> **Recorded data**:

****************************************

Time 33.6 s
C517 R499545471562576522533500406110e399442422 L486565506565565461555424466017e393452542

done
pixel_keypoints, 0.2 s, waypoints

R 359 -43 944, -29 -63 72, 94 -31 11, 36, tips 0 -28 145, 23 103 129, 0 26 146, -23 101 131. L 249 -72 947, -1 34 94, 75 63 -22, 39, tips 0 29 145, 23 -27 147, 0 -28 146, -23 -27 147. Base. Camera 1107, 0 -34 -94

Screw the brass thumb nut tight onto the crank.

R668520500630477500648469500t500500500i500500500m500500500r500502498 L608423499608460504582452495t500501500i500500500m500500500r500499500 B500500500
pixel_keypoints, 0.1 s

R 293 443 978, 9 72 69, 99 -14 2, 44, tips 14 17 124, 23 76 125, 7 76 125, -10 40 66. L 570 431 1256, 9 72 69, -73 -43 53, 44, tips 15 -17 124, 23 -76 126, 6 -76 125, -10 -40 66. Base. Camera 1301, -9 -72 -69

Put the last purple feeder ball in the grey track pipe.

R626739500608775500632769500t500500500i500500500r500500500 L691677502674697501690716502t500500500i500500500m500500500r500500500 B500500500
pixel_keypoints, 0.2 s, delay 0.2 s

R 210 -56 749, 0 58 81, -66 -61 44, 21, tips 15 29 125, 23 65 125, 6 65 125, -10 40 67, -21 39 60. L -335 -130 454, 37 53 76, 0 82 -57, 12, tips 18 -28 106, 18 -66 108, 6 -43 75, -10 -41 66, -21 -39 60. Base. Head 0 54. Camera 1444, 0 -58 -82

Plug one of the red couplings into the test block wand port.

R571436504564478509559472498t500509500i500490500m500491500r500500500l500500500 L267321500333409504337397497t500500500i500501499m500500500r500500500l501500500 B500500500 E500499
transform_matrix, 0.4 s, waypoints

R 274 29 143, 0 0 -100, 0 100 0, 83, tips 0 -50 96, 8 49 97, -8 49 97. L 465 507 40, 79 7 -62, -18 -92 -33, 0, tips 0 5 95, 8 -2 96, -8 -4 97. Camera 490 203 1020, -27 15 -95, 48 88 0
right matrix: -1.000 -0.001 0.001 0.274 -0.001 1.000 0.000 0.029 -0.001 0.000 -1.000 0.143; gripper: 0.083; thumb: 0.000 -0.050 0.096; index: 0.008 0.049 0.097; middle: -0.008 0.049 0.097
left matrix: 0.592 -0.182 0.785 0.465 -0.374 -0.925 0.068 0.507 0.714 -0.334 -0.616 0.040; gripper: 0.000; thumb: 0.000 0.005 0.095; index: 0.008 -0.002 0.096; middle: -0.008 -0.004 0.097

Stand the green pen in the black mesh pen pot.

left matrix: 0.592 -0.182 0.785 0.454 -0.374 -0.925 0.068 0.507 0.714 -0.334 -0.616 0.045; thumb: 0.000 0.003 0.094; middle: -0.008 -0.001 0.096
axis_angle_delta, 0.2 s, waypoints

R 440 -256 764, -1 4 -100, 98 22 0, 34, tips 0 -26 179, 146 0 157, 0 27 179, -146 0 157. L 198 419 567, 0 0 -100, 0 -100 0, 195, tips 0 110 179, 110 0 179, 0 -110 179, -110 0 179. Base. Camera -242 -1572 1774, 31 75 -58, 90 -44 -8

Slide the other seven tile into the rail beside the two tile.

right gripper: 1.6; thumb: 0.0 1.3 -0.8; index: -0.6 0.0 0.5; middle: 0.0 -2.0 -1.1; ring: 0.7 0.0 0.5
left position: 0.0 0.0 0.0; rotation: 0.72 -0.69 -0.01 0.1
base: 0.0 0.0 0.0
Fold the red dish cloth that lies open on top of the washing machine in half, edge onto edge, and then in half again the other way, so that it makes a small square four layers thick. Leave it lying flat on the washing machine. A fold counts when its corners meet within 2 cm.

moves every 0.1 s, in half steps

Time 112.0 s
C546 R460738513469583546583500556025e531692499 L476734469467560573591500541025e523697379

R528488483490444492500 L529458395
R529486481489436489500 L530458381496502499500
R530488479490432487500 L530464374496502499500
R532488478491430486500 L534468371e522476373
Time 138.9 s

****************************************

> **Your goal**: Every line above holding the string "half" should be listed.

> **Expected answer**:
Fold the red dish cloth that lies open on top of the washing machine in half, edge onto edge, and then in half again the other way, so that it makes a small square four layers thick. Leave it lying flat on the washing machine. A fold counts when its corners meet within 2 cm.
moves every 0.1 s, in half steps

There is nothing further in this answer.